Ioannidis showed that the reliability of a finding depends heavily on context. A well-designed, large randomized trial testing a plausible hypothesis is true about 85% of the time. But a small exploratory study testing a long-shot idea in a trendy field might be wrong more often than it’s right. Most published research falls somewhere in between, and the pressures of academic publishing push it toward the unreliable end of that spectrum.

Medical Practices That Turned Out Wrong

These aren’t just abstract statistical problems. They translate directly into real-world medical care. A study published in Mayo Clinic Proceedings reviewed a decade of articles from one of medicine’s most prestigious journals, looking specifically at papers that tested whether existing, standard medical practices actually worked. Of 363 such articles, 146 (about 40%) found that the established practice was ineffective or inferior to a simpler alternative. Only 38% reaffirmed the current standard. The rest were inconclusive.

This phenomenon, called “medical reversal,” means that roughly 4 in 10 accepted treatments your doctor might recommend have later been contradicted by better evidence.
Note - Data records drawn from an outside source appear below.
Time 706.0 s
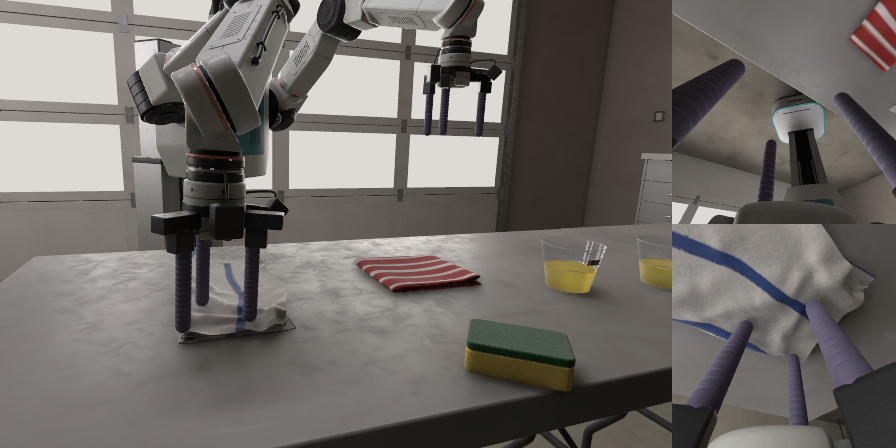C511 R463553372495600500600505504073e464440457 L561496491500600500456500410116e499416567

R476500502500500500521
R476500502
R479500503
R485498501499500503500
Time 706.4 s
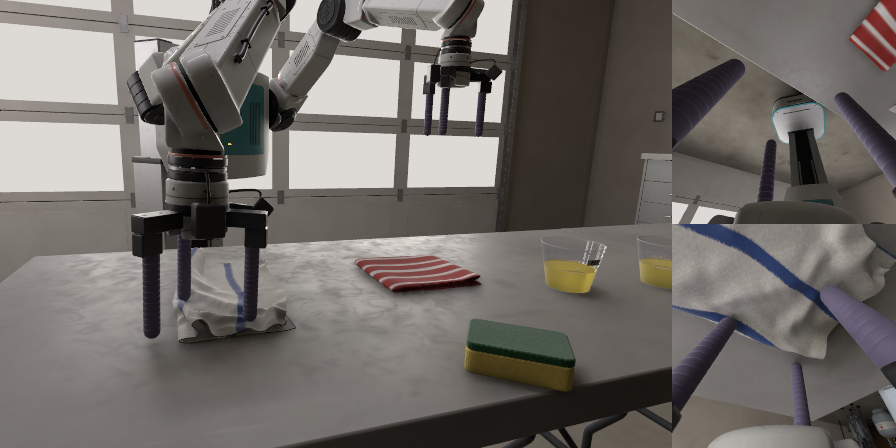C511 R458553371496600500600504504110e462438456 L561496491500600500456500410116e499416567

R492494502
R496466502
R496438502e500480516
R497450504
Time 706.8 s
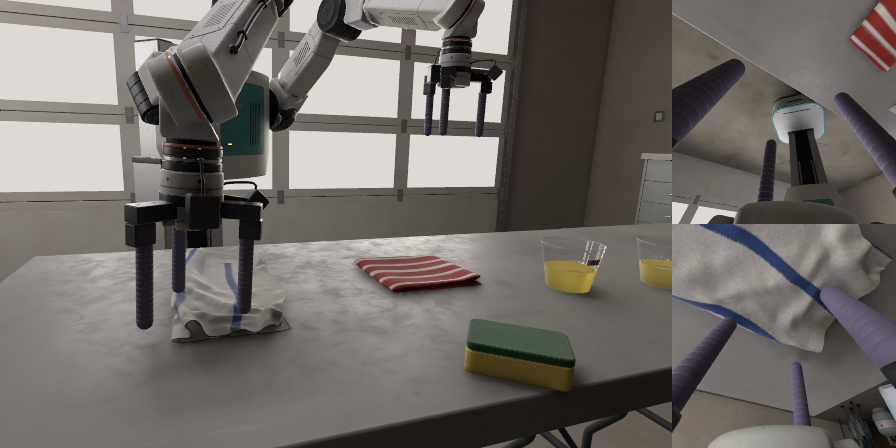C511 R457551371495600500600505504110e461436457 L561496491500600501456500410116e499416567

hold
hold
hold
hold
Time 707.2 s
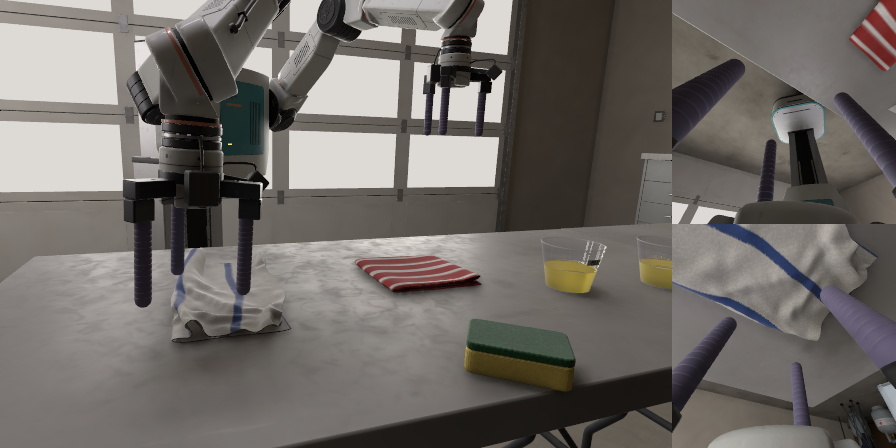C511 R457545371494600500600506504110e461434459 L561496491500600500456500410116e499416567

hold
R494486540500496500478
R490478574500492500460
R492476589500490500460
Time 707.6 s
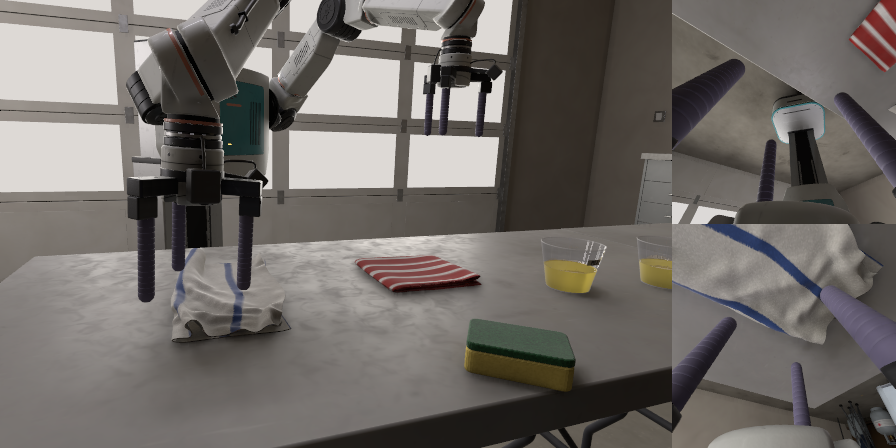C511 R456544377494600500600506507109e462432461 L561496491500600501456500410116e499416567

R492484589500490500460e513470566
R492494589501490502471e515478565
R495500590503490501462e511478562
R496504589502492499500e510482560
Hormone replacement therapy for heart protection, routine stenting for stable chest pain, and certain arthroscopic knee surgeries are well-known examples of practices that were widely adopted, then found to be no better (or worse) than doing less.

Drug Development as a Reality Check

The pharmaceutical industry provides another lens on how often early science turns out to be wrong. Of drugs that enter the first phase of human testing, only about 14% ultimately win FDA approval. That means roughly 86% of compounds that looked promising enough to test in people still failed somewhere along the way, often because the basic science they were built on didn’t translate to human biology as expected. Across 18 major pharmaceutical companies studied over a 16-year period, that success rate ranged from 8% to 23%.

The cost of this is staggering. An analysis published in PLOS Biology estimated that more than 50% of preclinical research in the United States is irreproducible, translating to roughly $28 billion per year spent on lab findings that other scientists cannot replicate. Even recovering half of that waste through better research practices would free up $14 billion annually.

How Science Fixes Itself (Slowly)

If science is wrong this often, why trust it at all? Because science has a built-in correction mechanism that no other way of knowing the world can match. The replication projects described above are themselves science. Researchers identified the problem, measured it, and published the results. That’s the system working, even if it works slowly.

Retractions are another part of the correction process. More than 10,000 research papers were retracted in 2023 alone, a new record. That number sounds alarming, but it partly reflects better detection tools and a growing willingness among journals to pull flawed work. A decade ago, many of those papers would have quietly stayed in the literature.

The practical takeaway is about calibrating your confidence. A single study, no matter how widely reported, is a provisional answer. When multiple independent teams reproduce a finding using different methods and populations, the odds it’s correct rise dramatically. The findings that have been tested dozens or hundreds of times (vaccines prevent disease, smoking causes cancer, the Earth is warming) are as close to certain as human knowledge gets. The flashy new result from one lab that just hit the news? Treat it as interesting but unproven. The distance between a single study and settled science is where most of the errors live.